The computational experiments conducted in this study involved a random selection of training and test datasets from the main dataset. However, even when sequences with 80% or higher similarity were pre-filtered from the main dataset using CD-HIT-EST software [48, 49], DiCleave still demonstrated high performance for predicting cleavage patterns. Specifically, the best model among 10 replications achieved an F1 score of 0.85 or higher for both binary and multi-class classification tasks in the balanced case, and 0.80 or higher in the unbalanced case (Additional file 1: Table S5).
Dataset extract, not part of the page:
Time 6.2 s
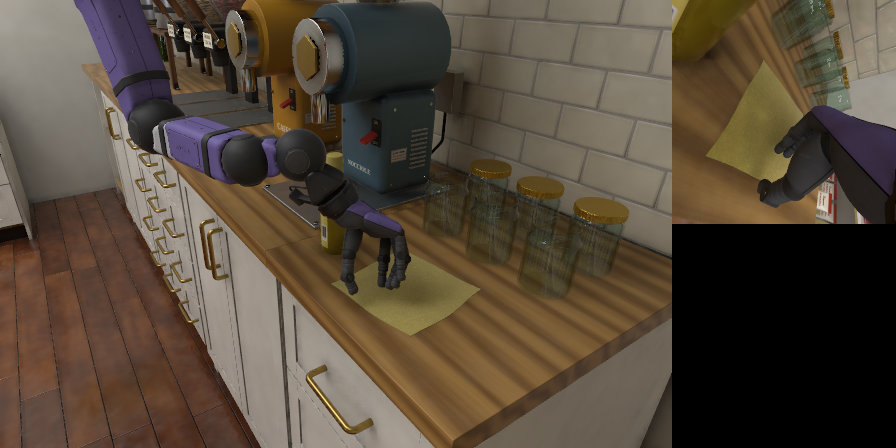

One limitation of this study was the relatively small size of the human pre-miRNA dataset used for training the deep learning model, which led to overfitting during training. To mitigate this, we employed a small batch size of 20 samples per mini-batch, as preliminary experiments indicated that a larger batch size caused the models to become stuck in local minima. We set the learning rate to 0.005, which is larger than the default value in PyTorch’s Adam implementation. Low learning rates (e.g., 1e-4 or 5e-4) were found to slow down the training process and hinder model convergence, whereas high learning rates led to overfitting. One potential solution for the small and unbalanced dataset is data augmentation, which can increase the number of training samples. However, effective data augmentation for nucleotide sequences requires expert knowledge in biology. Another limitation pertains to the definition of the cleavage pattern within pre-miRNA sequences. In this study, a cleavage pattern was defined as a 14-nt-long sequence with a Dicer cleavage site at the center. However, in real scenarios, the cleavage site could occur at any position within a given sequence, which could significantly increase the dataset size if each possible position were considered.

Finally, as identified by Liu and colleagues, the features near the pre-miRNA center were observed to have great significance [30], suggesting an intrinsic interplay among the bases within pre-miRNA. Consequently, our future endeavors include the integration of a Transformer-based model, which has the potential to harness these intrinsic features through the attention mechanism [47]. We also aim to create an end-to-end generative model to directly generate mature miRNA sequences from pre-miRNAs based on our cleavage prediction method in forthcoming research.

Conclusions

We have demonstrated the effectiveness of our deep learning models in predicting the presence of a human Dicer cleavage site within a given pre-miRNA sequence using both its sequence and secondary structure information. Our binary classification model exhibited superior or comparable performance compared with existing models. Furthermore, our model’s ability to function as a multi-class classifier is highly advantageous and practical. This versatility allows our model to make predictions without requiring prior information for any sequence segment, ensuring accessibility to a broad range of data in the miRBase database even when the available information is incomplete.